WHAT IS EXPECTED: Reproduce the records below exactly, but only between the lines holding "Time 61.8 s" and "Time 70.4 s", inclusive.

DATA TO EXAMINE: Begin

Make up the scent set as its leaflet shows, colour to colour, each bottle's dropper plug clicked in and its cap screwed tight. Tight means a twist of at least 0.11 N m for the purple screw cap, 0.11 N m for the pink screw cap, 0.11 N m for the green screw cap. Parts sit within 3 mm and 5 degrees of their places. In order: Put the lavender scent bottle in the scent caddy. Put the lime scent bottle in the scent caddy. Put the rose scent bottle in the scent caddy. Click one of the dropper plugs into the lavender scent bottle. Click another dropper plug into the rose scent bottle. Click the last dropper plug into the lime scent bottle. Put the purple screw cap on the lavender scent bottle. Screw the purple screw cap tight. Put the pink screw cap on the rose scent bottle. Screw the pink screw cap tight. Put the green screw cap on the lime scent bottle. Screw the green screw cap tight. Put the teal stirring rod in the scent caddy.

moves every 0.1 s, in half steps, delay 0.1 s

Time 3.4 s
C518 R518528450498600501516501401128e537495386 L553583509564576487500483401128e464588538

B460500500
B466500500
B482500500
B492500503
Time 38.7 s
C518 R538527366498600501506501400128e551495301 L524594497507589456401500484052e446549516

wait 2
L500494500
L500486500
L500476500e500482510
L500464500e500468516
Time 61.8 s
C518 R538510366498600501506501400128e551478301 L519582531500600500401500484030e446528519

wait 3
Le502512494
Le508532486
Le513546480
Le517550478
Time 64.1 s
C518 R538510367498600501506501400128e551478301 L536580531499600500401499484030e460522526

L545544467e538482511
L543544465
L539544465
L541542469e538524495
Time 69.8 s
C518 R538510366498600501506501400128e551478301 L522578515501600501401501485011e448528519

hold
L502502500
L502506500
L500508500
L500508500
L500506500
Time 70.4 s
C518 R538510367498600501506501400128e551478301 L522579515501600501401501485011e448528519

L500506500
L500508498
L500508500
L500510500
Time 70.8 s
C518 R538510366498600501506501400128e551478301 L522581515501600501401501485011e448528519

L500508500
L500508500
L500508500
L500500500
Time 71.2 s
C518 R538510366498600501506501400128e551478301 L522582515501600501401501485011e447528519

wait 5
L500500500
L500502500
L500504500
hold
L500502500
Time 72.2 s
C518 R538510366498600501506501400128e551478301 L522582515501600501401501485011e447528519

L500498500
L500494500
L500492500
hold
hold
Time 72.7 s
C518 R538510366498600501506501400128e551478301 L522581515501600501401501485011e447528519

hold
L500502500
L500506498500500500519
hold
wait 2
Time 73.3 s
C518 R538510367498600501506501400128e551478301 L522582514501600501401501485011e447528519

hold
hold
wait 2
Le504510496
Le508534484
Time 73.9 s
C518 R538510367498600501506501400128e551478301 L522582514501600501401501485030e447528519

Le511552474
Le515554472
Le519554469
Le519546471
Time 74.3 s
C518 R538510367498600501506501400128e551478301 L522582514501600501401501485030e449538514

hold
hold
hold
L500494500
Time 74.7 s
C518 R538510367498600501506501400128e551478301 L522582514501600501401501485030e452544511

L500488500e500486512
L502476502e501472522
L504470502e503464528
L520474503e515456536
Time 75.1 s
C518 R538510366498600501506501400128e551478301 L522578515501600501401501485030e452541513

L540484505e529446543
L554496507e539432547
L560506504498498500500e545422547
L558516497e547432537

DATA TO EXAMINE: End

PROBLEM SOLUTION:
Time 61.8 s
C518 R538510366498600501506501400128e551478301 L519582531500600500401500484030e446528519

wait 3
Le502512494
Le508532486
Le513546480
Le517550478
Time 64.1 s
C518 R538510367498600501506501400128e551478301 L536580531499600500401499484030e460522526

L545544467e538482511
L543544465
L539544465
L541542469e538524495
Time 69.8 s
C518 R538510366498600501506501400128e551478301 L522578515501600501401501485011e448528519

hold
L502502500
L502506500
L500508500
L500508500
L500506500
Time 70.4 s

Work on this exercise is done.